環状エーテルとしては、テトラヒドロフラン、2−メチルテトラヒドロフランなどが挙げられる。
鎖状エーテルとしては、ジメトキシエタンなどが挙げられる。
ラクトン化合物としては、γ−バレロラクトン、γ−ブチロラクトンなどが挙げられる。
鎖状エステルとしては、メチルプロピオネート、メチルアセテート、エチルアセテート、メチルホルメートなどが挙げられる。
ニトリル化合物としては、アセトニトリルなどが挙げられる。
アミド化合物としては、ジメチルホルムアミドなどが挙げられる。
スルホン化合物としては、スルホラン、メチルスルホランなどが挙げられるが、これらに限定されるものではない。
【0022】
好ましくは、環状炭酸エステル、鎖状炭酸エステル、ラクトン化合物、スルホン化合物が良い。
これらの溶媒は1種類でも2種類以上を混合してもよい。
【0023】
本発明の電解液において、式(1)で表される化合物の含有量は、電解液において、0.005〜90重量%、好ましくは0.01〜50重量%、更に好ましくは0.1〜10重量%が良い。
本発明の電解液において、式(2)で表される化合物の含有量は、電解液において、0.005〜90重量%、好ましくは0.01〜50重量%、更に好ましくは0.1〜10重量%が良い。
【0024】
本発明の電解液において、有機溶媒を使用する場合の有機溶媒の含有量は、電解液において、0.1〜90重量%、好ましくは20〜80重量%、更に好ましくは30〜70重量%が良い。
【0025】
式(2)で表される電解液用添加剤を含有した電解液は、含有しない電解液と比較して、長期においてもサイクル特性に優れ、容量の減少率が少ないという特性がある。
以下、本発明の電気二重層キャパシタ用電解液の調製方法を説明する。

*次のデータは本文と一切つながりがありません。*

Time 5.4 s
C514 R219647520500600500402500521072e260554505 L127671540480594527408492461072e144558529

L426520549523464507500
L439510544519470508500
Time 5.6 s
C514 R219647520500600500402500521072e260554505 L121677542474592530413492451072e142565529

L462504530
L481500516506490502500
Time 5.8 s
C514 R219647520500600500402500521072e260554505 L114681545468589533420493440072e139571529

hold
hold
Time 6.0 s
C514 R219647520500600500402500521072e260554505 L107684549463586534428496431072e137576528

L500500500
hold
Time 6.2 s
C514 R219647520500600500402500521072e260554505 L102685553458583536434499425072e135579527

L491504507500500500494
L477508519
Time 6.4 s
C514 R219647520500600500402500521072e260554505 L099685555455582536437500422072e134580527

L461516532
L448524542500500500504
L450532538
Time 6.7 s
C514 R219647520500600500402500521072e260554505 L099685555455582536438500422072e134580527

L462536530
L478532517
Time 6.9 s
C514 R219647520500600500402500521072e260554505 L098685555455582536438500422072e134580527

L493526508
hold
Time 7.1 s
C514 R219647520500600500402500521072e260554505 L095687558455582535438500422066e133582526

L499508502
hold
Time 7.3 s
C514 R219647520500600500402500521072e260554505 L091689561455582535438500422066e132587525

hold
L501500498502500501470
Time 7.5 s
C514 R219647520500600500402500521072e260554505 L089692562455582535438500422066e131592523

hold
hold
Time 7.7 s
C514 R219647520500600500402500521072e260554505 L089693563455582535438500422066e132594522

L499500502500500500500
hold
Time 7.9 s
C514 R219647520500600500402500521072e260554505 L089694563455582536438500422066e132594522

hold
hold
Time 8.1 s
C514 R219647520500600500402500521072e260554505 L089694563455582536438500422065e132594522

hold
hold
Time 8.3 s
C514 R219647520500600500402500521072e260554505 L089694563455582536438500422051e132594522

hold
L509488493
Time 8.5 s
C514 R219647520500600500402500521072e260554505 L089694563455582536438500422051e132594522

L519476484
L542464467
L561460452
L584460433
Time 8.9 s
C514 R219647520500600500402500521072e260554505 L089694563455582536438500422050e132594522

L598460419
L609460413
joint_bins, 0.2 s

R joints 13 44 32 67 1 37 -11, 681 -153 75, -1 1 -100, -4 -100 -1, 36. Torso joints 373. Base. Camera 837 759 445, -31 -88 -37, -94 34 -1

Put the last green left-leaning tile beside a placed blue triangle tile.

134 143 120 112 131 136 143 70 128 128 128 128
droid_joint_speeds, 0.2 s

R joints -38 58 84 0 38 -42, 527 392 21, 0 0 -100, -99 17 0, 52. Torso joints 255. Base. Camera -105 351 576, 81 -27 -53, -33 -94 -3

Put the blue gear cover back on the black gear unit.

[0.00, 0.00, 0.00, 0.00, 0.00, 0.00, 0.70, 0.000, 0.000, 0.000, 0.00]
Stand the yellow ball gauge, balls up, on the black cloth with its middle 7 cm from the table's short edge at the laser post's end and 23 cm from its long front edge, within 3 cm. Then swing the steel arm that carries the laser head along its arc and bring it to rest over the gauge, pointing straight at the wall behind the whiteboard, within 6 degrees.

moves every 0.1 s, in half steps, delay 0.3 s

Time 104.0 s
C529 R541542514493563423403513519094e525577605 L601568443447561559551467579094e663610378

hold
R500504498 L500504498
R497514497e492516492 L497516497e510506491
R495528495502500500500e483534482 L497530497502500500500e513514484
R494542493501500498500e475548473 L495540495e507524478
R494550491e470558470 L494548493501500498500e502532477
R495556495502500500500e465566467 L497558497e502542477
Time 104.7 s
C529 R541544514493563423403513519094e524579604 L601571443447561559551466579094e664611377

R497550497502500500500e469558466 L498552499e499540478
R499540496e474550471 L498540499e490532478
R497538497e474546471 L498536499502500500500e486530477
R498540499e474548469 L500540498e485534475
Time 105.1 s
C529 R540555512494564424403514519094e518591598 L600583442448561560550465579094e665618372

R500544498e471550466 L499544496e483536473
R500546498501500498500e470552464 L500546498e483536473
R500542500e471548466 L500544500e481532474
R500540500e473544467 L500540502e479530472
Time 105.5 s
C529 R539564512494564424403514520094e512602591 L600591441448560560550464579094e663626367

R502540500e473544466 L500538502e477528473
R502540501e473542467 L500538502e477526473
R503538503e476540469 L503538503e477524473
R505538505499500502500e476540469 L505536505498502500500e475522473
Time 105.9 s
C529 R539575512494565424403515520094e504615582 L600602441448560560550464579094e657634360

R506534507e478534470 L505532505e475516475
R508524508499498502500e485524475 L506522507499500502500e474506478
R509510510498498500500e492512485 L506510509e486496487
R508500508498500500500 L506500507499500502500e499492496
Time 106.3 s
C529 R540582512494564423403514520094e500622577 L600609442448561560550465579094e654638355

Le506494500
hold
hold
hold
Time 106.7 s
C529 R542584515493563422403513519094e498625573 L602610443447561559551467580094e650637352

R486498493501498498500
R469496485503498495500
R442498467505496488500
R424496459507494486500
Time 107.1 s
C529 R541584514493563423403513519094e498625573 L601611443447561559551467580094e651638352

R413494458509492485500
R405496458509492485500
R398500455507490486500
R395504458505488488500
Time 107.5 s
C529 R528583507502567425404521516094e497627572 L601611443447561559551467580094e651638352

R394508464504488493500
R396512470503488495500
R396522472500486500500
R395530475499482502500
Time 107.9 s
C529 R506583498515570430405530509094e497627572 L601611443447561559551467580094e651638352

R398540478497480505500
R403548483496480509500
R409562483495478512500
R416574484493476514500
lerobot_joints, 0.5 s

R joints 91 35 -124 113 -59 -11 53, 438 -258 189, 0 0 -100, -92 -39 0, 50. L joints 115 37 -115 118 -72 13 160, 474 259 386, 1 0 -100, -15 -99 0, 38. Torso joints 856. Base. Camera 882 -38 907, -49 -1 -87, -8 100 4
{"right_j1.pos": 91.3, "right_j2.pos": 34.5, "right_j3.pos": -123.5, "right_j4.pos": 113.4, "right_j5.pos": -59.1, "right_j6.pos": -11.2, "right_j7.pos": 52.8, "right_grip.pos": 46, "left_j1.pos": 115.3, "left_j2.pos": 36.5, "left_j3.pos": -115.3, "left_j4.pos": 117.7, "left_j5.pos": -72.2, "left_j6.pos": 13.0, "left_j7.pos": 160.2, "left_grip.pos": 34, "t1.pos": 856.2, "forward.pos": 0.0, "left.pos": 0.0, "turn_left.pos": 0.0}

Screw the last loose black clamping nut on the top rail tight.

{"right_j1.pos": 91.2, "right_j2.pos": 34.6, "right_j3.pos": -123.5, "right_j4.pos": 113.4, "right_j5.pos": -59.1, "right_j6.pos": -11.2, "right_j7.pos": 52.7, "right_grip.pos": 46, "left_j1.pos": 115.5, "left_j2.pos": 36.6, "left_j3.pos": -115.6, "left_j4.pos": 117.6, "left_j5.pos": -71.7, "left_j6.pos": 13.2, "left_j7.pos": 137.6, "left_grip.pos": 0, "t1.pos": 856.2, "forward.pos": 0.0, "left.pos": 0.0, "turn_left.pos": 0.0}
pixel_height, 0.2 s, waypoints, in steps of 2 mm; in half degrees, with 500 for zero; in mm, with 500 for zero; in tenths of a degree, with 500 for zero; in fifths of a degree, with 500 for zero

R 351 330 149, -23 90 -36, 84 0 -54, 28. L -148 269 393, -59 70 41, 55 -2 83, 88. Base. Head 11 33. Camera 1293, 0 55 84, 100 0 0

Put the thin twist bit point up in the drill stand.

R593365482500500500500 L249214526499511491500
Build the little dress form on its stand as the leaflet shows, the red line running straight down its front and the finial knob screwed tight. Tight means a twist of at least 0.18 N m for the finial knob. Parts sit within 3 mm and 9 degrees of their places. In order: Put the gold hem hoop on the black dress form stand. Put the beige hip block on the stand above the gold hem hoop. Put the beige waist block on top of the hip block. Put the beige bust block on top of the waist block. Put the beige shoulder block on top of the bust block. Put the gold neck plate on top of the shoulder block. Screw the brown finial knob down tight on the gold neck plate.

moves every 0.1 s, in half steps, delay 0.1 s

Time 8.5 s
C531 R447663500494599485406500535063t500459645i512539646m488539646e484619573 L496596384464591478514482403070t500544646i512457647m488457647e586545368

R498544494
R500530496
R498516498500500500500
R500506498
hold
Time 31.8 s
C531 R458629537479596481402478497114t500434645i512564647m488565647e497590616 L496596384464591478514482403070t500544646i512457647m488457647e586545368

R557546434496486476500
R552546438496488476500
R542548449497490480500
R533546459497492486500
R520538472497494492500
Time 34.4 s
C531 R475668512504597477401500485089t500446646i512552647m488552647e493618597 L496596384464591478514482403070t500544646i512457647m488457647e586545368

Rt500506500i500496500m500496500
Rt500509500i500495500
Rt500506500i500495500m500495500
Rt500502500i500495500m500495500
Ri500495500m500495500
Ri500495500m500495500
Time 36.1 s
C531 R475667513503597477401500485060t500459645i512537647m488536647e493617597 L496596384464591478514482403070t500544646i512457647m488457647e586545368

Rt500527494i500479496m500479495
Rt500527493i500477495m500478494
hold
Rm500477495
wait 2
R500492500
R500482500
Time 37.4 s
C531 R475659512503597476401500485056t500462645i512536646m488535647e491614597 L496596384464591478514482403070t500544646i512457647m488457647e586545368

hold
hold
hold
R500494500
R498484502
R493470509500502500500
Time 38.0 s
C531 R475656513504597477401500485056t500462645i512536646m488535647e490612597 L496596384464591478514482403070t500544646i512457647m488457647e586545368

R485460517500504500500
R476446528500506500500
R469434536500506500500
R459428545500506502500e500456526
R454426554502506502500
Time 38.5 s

作業をおこなう環境としては、水分が電気二重層キャパシタの性能に悪影響を与えるため、大気が混入しない環境であれば特に限定されないが、アルゴンや窒素などの不活性雰囲気のグローブボックス内において調製作業をすることが好ましい。作業環境の水分は露点計で管理することができ、マイナス60℃以下であることが好ましい。マイナス60℃を越えると、作業時間が長くなる場合、電解液が雰囲気中の水分を吸収するため電解液中の水分量が上昇してしまう。電解液中の水分はカールフィッシャー水分計で測定することができる。また、電極乾燥温度は130℃以上であることが好ましい。さらに好ましくは、180℃以上であることが好ましい。
【0026】
上記で得られる本発明の電解液を用いて電気二重層キャパシタを好適に作製できる。この電気二重層キャパシタの一例としては、例えば、ラミネート型を挙げることができる。しかし、電気二重層キャパシタの形状はラミネート型に限定されるものではなく、缶体中に電極を積層して収納されてなる積層型、捲回して収納されてなる捲回型、又は絶縁性のガスケットにより電気的に絶縁された金属製缶からなるコイン型と称されるものであってもよい。以下、一例としてラミネート型電気二重層キャパシタの構造について説明する。
【0027】
図1および図2は、ラミネート型電気二重層キャパシタを示す図面である。電極3とアルミタブ1が接着されていて、セパレータ4を介して対向配置され、ラミネート2に収納されている。電極は、活性炭等の炭素材料からなる分極性電極部分と、集電体部分とからなる。ラミネート容器体2は、熱圧着により密封し、容器外部からの水分や空気が侵入しないようになっている。
【0028】
分極性電極材料は、比表面積が大きく、電気伝導性が高い材料であることが好ましく、また使用する印加電圧の範囲内で電解液に対して電気化学的に安定であることが必要である。このような材料としては、例えば、炭素材料、金属酸化物材料、導電性高分子材料等を挙げることができる。コストを考慮すると、分極性電極材料は、炭素材料であるのが好ましい。
炭素材料としては、活性炭材料が好ましく、具体的には、おがくず活性炭、やしがら活性炭、ピッチ・コークス系活性炭、フェノール樹脂系活性炭、ポリアクリロニトリル系活性炭、セルロース系活性炭等を挙げることができる。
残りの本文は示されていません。